Intent alignment as a stepping-stone to value alignment

I think Instruction-following AGI is easier and more likely than value aligned AGI, and that this accounts for one major crux of disagreement on alignment difficulty. I got several responses to that piece that didn’t dispute that intent alignment is easier, but argued we shouldn’t give up on value alignment. I think that’s right. Here’s another way to frame the value of personal intent alignment: we can use a superintelligent instruction-following AGI to solve full value alignment.

This is different than automated alignment research; it’s not hoping tool AI can help with our homework, it’s making an AGI smarter than us in every way do our homework for us. It’s a longer term plan. Having a superintelligent, largely autonomous entity that just really likes taking instructions from puny humans is counterintuitive, but it seems both logically consistent. And it seems technically achievable on the current trajectory—if we don’t screw it up too badly.

Personal, short-term intent alignment (like instruction-following) is safer for early AGI because it includes corrigibility. It allows near-misses. If your AGI did think eliminating humans would be a good way to cure cancer, but it’s not powerful enough to make that happen immediately, you’ll probably get a chance to say “so what’s your plan for that cancer solution?” and “Wait no! Quit working on that plan!” (And that’s if you somehow didn’t tell it to check with you before acting on big plans).

This type of target really seems to make alignment much easier. See the first linked post, or Max Harms’ excellent sequence on corrigibility as a singular (alignment) target (CAST) for a much deeper analysis. An AI that wants to follow directions also wants to respond honestly about its motivations when asked, and to change its goals when told to—because its goals are all subgoals of doing what its principal asks. And this approach doesn’t have to “solve ethics”—because it follows the principal’s ethics.

And that’s the critical flaw; we’re still stuck with variable and questionable human ethics. Having humans control AGI is not a permanent solution to the dangers of AGI. Even if the first creators are relatively well-intentioned, eventually someone sociopathic enough will get the reins of a powerful AGI and use it to seize the future.

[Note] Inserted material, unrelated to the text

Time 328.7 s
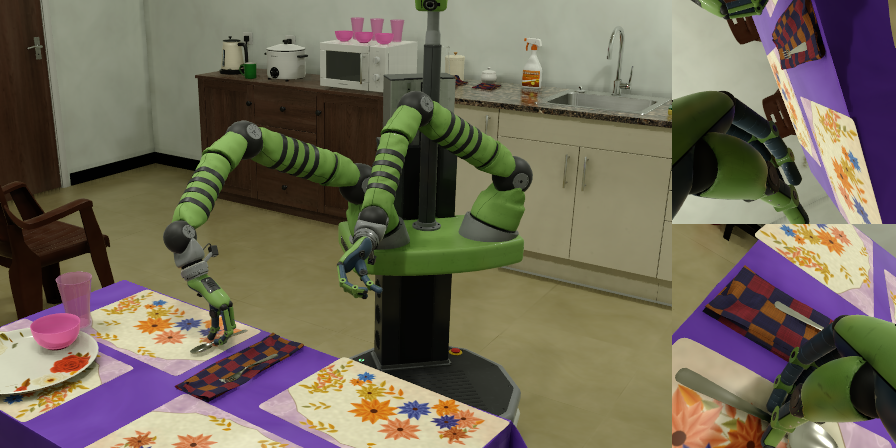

In this scenario, technical alignment is solved, but most of us die anyway. We die as soon as a sufficiently malevolent person acquires or seizes power (probably governmental power) over an AGI.

But won’t a balance of power restrain one malevolently-controlled AGI surrounded by many in good hands? I don’t think so. Mutually assured destruction works for nukes but not as well with AGI capable of autonomous recursive self-improvement. A superintelligent AGI will probably be able to protect at least its principal and a few of their favorite people as part of a well-planned destructive takeover. If nobody else has yet used their AGI to firmly seize control of the lightcone, there’s probably a way for an AGI to hide and recursively self-improve until it invents weapons and strategies that let it take over—if its principal can accept enough collateral damage. With a superintelligence on your side, building a new civilization to your liking might be seen as more an opportunity than an inconvenience.

These issues are discussed in more depth in If we solve alignment, do we die anyway? and its discussion. To the average human, controlled AI is just as lethal as ‘misaligned’ AI draws similar conclusions from a different perspective.

It seem inevitable that someone sufficiently malevolent would eventually get the reins of an intent-aligned AGI. This might not take long even if AGI does not proliferate widely; there are Reasons to think that malevolence could correlate with attaining and retaining positions of power. Maybe there’s a way to prevent this with the aid of increasingly intelligent AGIs; if not, it seems like taking power out of human hands before it falls into the wrong ones will be necessary. perspective.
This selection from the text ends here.